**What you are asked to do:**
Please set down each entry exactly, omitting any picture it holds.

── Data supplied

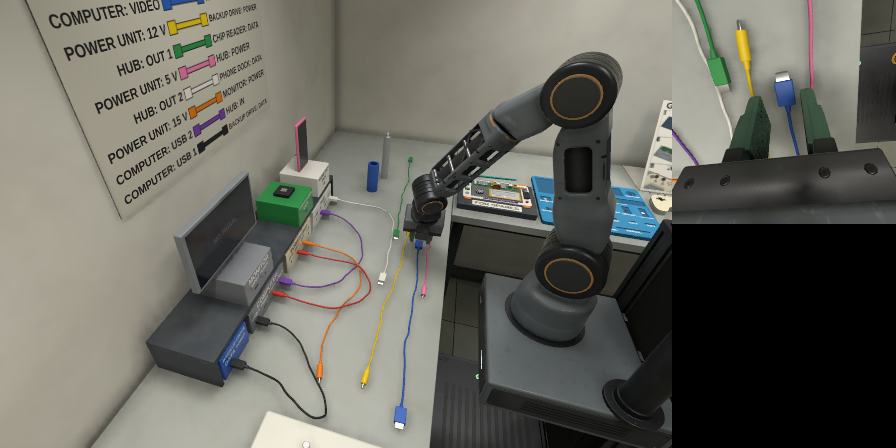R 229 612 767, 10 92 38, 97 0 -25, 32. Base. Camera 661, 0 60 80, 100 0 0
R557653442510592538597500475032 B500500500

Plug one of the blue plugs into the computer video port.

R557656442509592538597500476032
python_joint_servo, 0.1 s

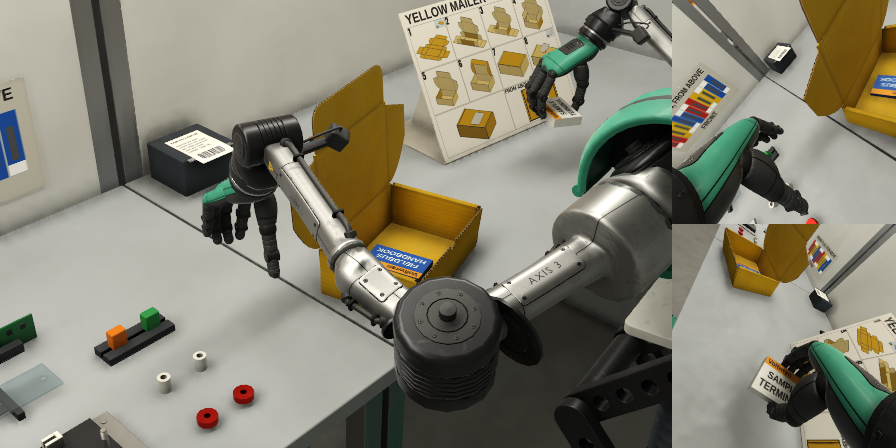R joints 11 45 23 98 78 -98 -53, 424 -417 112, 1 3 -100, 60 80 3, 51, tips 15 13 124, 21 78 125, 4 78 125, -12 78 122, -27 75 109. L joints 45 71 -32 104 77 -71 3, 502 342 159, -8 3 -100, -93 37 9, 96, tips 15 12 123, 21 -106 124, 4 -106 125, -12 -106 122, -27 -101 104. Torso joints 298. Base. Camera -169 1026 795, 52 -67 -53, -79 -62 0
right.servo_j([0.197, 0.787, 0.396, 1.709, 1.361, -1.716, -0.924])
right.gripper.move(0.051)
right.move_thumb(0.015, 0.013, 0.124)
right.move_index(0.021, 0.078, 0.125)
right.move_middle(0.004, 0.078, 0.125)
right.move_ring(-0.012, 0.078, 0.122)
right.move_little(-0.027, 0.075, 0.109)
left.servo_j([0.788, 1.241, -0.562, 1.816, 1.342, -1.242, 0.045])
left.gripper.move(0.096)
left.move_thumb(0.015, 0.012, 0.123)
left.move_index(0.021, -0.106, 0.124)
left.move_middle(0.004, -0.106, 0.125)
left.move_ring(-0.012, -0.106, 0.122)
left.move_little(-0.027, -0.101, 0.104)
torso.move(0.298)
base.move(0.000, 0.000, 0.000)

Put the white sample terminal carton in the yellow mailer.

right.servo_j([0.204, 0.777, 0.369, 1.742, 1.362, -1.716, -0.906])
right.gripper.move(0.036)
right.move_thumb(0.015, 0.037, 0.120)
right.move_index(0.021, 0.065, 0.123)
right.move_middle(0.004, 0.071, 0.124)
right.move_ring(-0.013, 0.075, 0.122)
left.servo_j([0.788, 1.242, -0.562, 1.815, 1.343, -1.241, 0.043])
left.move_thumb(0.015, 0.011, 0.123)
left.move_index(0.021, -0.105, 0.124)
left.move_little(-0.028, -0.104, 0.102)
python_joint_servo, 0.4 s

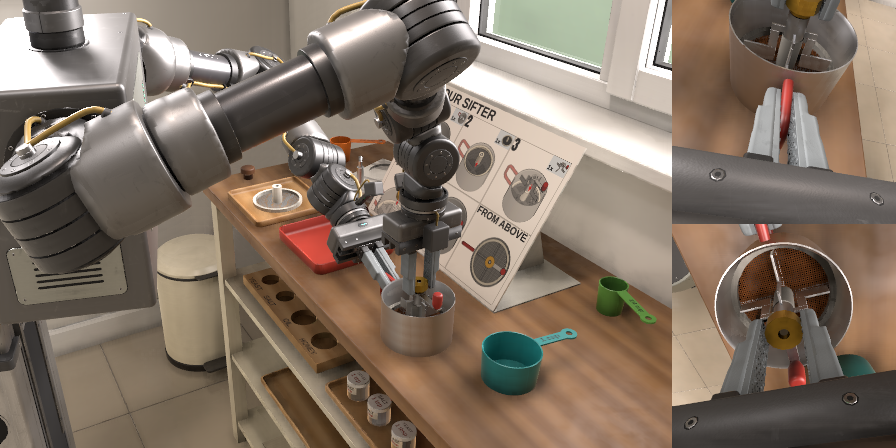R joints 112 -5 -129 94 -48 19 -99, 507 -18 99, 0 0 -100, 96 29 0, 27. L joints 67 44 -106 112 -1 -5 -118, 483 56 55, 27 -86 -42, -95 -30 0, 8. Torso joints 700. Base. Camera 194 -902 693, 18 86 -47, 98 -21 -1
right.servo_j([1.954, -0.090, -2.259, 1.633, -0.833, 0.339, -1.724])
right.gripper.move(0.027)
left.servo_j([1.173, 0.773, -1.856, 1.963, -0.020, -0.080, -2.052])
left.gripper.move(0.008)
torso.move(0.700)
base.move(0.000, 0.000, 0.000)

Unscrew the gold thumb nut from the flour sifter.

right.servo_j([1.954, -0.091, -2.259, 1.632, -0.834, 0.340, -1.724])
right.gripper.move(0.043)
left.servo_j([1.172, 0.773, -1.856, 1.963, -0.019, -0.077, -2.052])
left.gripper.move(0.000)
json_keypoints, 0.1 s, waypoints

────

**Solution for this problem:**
R 229 612 767, 10 92 38, 97 0 -25, 32. Base. Camera 661, 0 60 80, 100 0 0
R557653442510592538597500475032 B500500500

Plug one of the blue plugs into the computer video port.

R557656442509592538597500476032
python_joint_servo, 0.1 s

R joints 11 45 23 98 78 -98 -53, 424 -417 112, 1 3 -100, 60 80 3, 51, tips 15 13 124, 21 78 125, 4 78 125, -12 78 122, -27 75 109. L joints 45 71 -32 104 77 -71 3, 502 342 159, -8 3 -100, -93 37 9, 96, tips 15 12 123, 21 -106 124, 4 -106 125, -12 -106 122, -27 -101 104. Torso joints 298. Base. Camera -169 1026 795, 52 -67 -53, -79 -62 0
right.servo_j([0.197, 0.787, 0.396, 1.709, 1.361, -1.716, -0.924])
right.gripper.move(0.051)
right.move_thumb(0.015, 0.013, 0.124)
right.move_index(0.021, 0.078, 0.125)
right.move_middle(0.004, 0.078, 0.125)
right.move_ring(-0.012, 0.078, 0.122)
right.move_little(-0.027, 0.075, 0.109)
left.servo_j([0.788, 1.241, -0.562, 1.816, 1.342, -1.242, 0.045])
left.gripper.move(0.096)
left.move_thumb(0.015, 0.012, 0.123)
left.move_index(0.021, -0.106, 0.124)
left.move_middle(0.004, -0.106, 0.125)
left.move_ring(-0.012, -0.106, 0.122)
left.move_little(-0.027, -0.101, 0.104)
torso.move(0.298)
base.move(0.000, 0.000, 0.000)

Put the white sample terminal carton in the yellow mailer.

right.servo_j([0.204, 0.777, 0.369, 1.742, 1.362, -1.716, -0.906])
right.gripper.move(0.036)
right.move_thumb(0.015, 0.037, 0.120)
right.move_index(0.021, 0.065, 0.123)
right.move_middle(0.004, 0.071, 0.124)
right.move_ring(-0.013, 0.075, 0.122)
left.servo_j([0.788, 1.242, -0.562, 1.815, 1.343, -1.241, 0.043])
left.move_thumb(0.015, 0.011, 0.123)
left.move_index(0.021, -0.105, 0.124)
left.move_little(-0.028, -0.104, 0.102)
python_joint_servo, 0.4 s

R joints 112 -5 -129 94 -48 19 -99, 507 -18 99, 0 0 -100, 96 29 0, 27. L joints 67 44 -106 112 -1 -5 -118, 483 56 55, 27 -86 -42, -95 -30 0, 8. Torso joints 700. Base. Camera 194 -902 693, 18 86 -47, 98 -21 -1
right.servo_j([1.954, -0.090, -2.259, 1.633, -0.833, 0.339, -1.724])
right.gripper.move(0.027)
left.servo_j([1.173, 0.773, -1.856, 1.963, -0.020, -0.080, -2.052])
left.gripper.move(0.008)
torso.move(0.700)
base.move(0.000, 0.000, 0.000)

Unscrew the gold thumb nut from the flour sifter.

right.servo_j([1.954, -0.091, -2.259, 1.632, -0.834, 0.340, -1.724])
right.gripper.move(0.043)
left.servo_j([1.172, 0.773, -1.856, 1.963, -0.019, -0.077, -2.052])
left.gripper.move(0.000)
json_keypoints, 0.1 s, waypoints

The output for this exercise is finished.